Virus DNA-fragment classification using taxonomic hidden Markov model profile.
Menor M, Baek K, Belcaid M, Gingras Y, Poisson G.
Menor M, Baek K, Belcaid M, Gingras Y, Poisson G. (2010) Virus DNA-fragment classification using taxonomic hidden Markov model profile. Proceedings of the 2010 ACM Symposium on Applied Computing 1567-1571.
In most viral metagenomic studies, genetic material from a diversity of organisms is sampled from the environment and sequenced using Sanger or 454 sequencing. This process typically results in DNA-fragments that need to be assembled into contigs and annotated before any inferences or conclusions can be drawn from the data in hand. However, one problem subsists: both the relatively short length of the sequenced DNA-fragments and the high level of diversity present in a viral community result in a large number of unassembled and unannotated DNA-fragments. This problem limits our capability to better understand the viral community under study. We present the preliminary results of a new annotation method, targeting the virus sequences highly likely to be left unannotated by conventional methods.
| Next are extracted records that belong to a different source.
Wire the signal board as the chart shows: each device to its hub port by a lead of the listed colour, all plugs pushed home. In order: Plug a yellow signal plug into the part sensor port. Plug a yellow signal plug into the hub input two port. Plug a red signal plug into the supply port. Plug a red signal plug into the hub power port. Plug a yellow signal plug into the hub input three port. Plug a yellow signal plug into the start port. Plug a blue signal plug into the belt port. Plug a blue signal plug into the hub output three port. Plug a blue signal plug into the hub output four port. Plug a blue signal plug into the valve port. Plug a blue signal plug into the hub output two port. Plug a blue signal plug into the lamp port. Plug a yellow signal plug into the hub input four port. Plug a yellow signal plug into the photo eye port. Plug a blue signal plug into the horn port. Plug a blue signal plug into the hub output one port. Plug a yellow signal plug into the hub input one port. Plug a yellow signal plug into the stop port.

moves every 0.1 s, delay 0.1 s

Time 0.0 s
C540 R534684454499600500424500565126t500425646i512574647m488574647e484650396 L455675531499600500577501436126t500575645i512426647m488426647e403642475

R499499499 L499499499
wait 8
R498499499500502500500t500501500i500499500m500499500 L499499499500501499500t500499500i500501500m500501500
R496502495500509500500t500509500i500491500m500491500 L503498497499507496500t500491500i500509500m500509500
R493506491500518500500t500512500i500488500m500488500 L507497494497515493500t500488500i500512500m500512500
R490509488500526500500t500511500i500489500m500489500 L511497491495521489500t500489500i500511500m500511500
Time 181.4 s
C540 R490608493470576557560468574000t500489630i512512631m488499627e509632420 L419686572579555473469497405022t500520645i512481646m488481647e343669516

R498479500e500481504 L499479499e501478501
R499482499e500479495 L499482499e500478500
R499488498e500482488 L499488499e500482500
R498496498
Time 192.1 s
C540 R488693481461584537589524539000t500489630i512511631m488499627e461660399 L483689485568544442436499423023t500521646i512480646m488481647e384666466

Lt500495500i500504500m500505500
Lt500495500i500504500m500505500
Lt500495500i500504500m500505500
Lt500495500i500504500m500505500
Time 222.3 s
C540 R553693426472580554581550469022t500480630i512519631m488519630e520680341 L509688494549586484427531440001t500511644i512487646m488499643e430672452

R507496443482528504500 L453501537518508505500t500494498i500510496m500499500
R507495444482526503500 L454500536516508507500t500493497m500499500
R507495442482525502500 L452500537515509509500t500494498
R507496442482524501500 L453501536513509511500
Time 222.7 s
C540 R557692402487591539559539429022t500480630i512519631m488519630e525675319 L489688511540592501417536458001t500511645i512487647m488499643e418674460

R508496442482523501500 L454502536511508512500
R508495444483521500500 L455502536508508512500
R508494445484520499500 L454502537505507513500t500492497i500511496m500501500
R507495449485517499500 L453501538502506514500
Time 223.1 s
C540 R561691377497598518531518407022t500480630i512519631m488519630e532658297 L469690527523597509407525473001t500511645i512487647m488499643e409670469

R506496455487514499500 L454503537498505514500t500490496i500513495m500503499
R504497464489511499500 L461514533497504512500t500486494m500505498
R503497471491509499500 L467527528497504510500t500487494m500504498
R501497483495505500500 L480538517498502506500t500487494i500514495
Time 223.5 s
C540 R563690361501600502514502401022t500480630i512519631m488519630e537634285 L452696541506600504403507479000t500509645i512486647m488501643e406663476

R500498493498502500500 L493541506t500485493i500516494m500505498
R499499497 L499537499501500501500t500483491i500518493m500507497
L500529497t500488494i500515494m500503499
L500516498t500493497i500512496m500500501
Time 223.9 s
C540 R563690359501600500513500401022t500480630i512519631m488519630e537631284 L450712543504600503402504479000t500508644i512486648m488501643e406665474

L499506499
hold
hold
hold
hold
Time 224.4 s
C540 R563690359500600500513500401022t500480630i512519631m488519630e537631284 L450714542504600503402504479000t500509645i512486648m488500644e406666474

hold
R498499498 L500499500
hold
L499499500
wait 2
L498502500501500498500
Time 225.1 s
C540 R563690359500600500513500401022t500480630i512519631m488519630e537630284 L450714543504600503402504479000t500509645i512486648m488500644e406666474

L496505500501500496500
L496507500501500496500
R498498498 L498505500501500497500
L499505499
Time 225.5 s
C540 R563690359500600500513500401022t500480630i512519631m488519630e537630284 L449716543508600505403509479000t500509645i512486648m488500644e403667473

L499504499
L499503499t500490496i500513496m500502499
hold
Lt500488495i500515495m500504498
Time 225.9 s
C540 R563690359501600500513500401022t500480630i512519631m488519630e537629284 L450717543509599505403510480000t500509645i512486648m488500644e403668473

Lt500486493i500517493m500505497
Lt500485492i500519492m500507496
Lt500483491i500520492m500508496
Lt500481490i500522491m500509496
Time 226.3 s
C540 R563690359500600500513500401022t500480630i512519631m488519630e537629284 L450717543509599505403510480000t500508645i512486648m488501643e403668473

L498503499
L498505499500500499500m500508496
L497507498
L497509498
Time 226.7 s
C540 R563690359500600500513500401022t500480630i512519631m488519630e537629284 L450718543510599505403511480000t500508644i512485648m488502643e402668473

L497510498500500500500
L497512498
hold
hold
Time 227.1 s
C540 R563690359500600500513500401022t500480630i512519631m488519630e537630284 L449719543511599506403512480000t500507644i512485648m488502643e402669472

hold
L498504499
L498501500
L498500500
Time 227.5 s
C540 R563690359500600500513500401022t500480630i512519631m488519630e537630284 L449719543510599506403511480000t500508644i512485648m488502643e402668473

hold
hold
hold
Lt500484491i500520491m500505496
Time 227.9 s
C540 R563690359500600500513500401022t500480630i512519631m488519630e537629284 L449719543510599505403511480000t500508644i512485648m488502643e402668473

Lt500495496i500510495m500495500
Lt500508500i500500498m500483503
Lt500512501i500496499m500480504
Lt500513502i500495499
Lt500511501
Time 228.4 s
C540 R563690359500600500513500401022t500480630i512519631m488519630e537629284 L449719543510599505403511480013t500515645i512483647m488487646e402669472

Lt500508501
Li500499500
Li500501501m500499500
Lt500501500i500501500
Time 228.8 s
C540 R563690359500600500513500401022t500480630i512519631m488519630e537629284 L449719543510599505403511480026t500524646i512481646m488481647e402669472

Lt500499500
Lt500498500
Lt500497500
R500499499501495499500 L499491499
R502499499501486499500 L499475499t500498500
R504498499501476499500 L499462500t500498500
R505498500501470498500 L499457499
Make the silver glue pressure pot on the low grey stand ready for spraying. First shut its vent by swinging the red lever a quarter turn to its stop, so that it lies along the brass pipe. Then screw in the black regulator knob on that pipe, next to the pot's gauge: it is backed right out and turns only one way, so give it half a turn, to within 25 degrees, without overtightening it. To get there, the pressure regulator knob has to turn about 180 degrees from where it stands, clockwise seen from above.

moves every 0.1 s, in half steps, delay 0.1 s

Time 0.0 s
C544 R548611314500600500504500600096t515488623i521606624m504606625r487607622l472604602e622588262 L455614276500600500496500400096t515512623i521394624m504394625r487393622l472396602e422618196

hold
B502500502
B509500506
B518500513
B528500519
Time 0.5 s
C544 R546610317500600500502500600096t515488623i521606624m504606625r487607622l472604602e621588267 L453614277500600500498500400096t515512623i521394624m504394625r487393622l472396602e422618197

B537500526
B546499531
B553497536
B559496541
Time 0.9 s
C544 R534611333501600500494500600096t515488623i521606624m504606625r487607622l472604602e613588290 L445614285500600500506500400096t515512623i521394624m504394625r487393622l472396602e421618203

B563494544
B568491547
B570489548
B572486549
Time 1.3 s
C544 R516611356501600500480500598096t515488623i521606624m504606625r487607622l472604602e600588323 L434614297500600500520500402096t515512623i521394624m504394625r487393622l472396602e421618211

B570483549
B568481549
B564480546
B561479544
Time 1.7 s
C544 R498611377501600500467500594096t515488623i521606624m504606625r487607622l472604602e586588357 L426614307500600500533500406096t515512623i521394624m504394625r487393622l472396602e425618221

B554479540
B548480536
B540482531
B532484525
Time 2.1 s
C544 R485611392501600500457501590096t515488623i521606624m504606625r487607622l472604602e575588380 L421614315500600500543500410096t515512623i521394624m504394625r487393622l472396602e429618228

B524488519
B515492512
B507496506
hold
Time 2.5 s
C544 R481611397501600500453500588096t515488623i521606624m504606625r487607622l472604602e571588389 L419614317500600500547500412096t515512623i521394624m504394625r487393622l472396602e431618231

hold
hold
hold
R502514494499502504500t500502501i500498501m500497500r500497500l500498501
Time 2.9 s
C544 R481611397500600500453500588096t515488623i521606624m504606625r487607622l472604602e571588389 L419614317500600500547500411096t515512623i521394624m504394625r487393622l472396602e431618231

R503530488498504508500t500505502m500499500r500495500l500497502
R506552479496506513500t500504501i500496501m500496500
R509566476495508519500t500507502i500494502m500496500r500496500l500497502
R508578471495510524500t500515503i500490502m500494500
The resulting system, called Anacle, gives a taxonomic annotation for virus sequences excluded by a pre-screening with BLAST. Anacle uses an automated method relying a) on the Markov clustering (MCL) of all protein sequences belonging to the same taxon and b) on constructing each taxon’s genetic variations (skeletons) using Hidden Markov Model (HMM) profiles. The taxonomic annotation consists of comparing each unannotated DNA-fragment to all the skeletons, and labeling them as belonging to the taxon associated with the best similarity score. We have evaluated Anacle’s performance on a simulated metagenomes dataset with 100 and 700 base pairs. The results show that Anacle can taxonomically annotate viruses DNA-fragments with high precision and specificity. It indicates that the proposed method can provide valuable taxonomic information about DNA-fragments that could be left unannotated by other methods. We also present Anacle’s performance on a small Sargasso Sea dataset.